While we'd like to let scientific end-users control, monitor, and modify 
these jobs using a Kepler GUI, the jobs really need to be run through a 
specialized grid meta-clustering system (currently Nimrod or APST, which 
may call any of a number of sub-systems on specific clusters, such as 
NQS, PBS, SGE, Condor, &c).

Traditional Kepler actors are fine for submitting, controlling, and 
monitoring the jobs.

The problem is that the jobs themselves often compromise a workflow in 
and of themselves, often under the control (as in our case) of legacy 
software that re-arranges the tasks into a sub-workflow.

An end-user scientist can't control the order of execution of these 
tasks (due to the legacy software setup) but still can control whether a 
particular stage (or parallel execution path) executes or not.

This looks like a workflow and should be represented as such in the 
Kepler GUI as some sort of special composite actor to be submitted to 
the grid submission actor. (The actor might be more of an operator than 
a function). Scientists won't be allowed to rearrange the order of the 
pipes, or delete or add actors, but they could turn actors on or off.

This composite actor workflow then gets converted into an XML 
representation (somehow) that is understood by the grid submission 
engine actor, which then submits the XML workflow toApst or Nimrod.

Our simple immediate solution (between EOL and the Resurgence project) 
was to have Kepler actors that have an "on or off" parameter. If the 
actor is "on" it will copy its income XML, and add an additional line to 
that XML to represent its own task. If the actor is "off", it will 
simply copy its input(s) to its output.

In this way, the output of the composite actor would be an XML 
representation describing the selected workflow to the grid submission 
actor, which will then submit it to the grid submission engine. 
Traditional kepler actors (which might be added or reconfigured by the 
user) will then allow monitoring, controlling, re-starting, &c, of this job.

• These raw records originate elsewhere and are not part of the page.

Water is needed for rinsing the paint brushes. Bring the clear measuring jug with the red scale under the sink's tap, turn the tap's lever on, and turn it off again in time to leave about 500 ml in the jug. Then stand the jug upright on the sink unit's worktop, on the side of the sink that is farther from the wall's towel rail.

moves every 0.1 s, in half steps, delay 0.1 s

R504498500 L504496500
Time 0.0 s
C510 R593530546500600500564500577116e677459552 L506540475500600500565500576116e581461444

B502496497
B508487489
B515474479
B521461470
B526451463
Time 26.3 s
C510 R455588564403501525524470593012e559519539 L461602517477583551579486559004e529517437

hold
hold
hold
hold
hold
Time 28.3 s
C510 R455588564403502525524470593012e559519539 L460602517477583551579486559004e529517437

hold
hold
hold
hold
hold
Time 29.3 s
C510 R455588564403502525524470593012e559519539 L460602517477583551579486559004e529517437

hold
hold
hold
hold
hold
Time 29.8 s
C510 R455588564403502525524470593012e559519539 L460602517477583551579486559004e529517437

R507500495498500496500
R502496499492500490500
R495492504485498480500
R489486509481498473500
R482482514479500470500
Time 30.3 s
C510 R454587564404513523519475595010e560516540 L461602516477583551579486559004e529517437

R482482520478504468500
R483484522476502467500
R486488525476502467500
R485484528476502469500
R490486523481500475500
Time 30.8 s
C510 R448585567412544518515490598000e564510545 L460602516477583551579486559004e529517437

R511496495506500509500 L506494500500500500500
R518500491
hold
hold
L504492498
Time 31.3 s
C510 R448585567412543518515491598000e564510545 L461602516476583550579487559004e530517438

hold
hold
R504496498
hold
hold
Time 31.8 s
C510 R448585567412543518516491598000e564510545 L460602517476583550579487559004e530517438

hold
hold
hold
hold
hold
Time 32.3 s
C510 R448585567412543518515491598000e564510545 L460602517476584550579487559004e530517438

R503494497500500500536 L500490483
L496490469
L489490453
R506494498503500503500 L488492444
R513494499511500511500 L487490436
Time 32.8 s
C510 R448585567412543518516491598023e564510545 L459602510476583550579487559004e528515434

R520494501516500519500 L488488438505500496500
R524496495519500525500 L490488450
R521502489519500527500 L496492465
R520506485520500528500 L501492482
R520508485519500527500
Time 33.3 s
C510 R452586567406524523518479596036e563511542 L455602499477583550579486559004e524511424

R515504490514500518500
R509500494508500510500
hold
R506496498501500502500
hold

Since we want to present this to scientists (who would be allowed to 
reconfigure other parts of the workflow, but not the composite actor) we 
need to make this composite actor "write-protected." The scientist would 
be allowed to change parameters of actors in this special composite 
actor, but not delete any of the sub-actors, or change the way they are 
connected (since the underlying legacy software that will actually be 
executing this workflow does not support these other configurations or 
the XML files they might produce, breaking the work-flow.) Unlocking the 
actor would bring up a warning dialog that this is for experts and that 
any changes to the composite actor might break legacy software elsewhere 
in the system. This is fairly user-friendly solution, in that it allows 
scientists to use the full power of Kepler for the monitoring parts of 
the system, but prevents them from (accidentally) modifying the special 
composite actor representing the workflow implemented in legacy software.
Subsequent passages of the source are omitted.